As was explained by Schorske, there are two modes of ‘thinking with history’. First, the images of the past help us position ourselves – are we different from the past, or sharing some similarities with it. Second, the temporal flows revealed by history demonstrate narratives of change and subsequently form our historical present. Based on my understanding, through placing ourselves in the temporal flow and thinking about how the present relates to the past and future, we might find the distinctiveness and potentials opportunities in the contemporary era.

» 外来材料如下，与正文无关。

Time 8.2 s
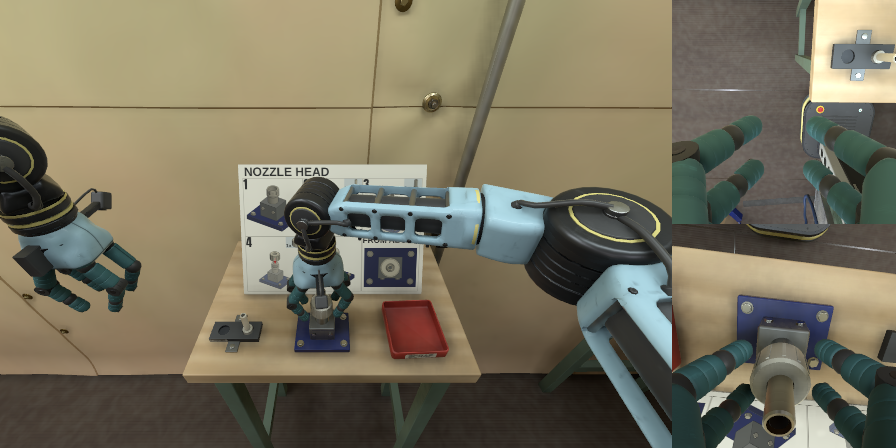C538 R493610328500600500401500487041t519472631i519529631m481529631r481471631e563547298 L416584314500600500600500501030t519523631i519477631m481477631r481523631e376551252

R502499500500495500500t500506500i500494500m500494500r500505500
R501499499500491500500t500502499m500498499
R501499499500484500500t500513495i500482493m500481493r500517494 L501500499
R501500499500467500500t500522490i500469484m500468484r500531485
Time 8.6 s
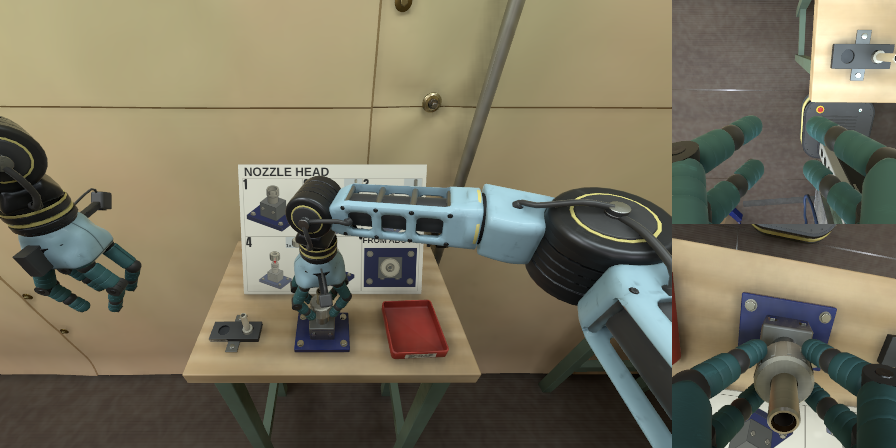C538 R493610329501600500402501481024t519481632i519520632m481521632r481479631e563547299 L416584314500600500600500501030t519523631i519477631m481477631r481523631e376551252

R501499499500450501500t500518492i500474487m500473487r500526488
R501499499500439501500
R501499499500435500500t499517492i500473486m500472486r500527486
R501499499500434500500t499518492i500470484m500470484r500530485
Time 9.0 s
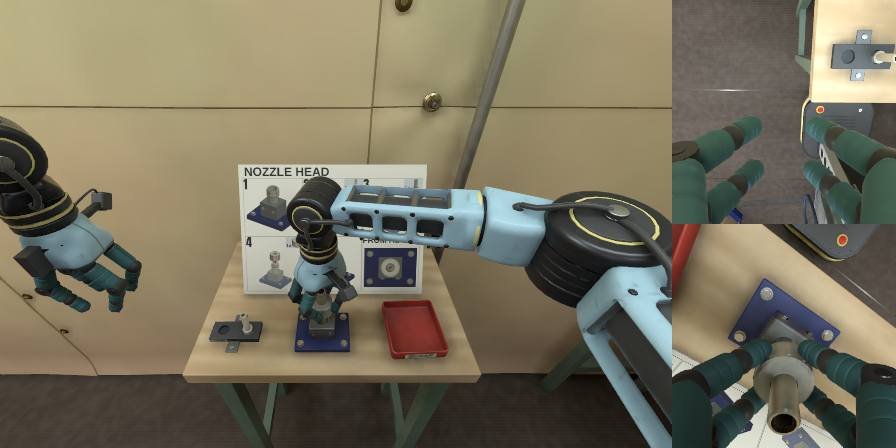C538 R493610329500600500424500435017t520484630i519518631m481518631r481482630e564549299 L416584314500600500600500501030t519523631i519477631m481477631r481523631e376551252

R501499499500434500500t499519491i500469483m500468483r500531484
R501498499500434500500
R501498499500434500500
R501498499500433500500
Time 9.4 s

That is the reason why I am using ‘cultural significance’ rather than ‘cultural history’ in the research question while introducing the word archive in this project. Even though people participating in my project are encouraged to recollect and share their experiences in the past to contribute to the archive, the objective is to help people understand their influences on reinvigorating the potentials of abundant cultural assets, either being passed on from the past or emerging in recent years, during the process of recalling and archiving.

Then it is easier to relate the project to participatory archiving. Participatory archive encourages users to ‘be reconceptualized as active participants in the co-production of historical understanding’ (Benoit & Eveleigh, 2021), which facilitate active exploration of culture rather than knowledge input in a passive mode.

I will also translate the answer above into Chinese and share it on RedNote.



参考文献 Bibliography

Benoit, I.E. and Eveleigh, A. (2021) Participatory archives: Theory and practice. London: Facet.

Schorske, C.E. (1998) Thinking with History: Explorations in the Passage to Modernism. New Jersey: Princeton University Press.

Tosh, J. (2008) Why History Matters. New York: Palgrave Macmillan.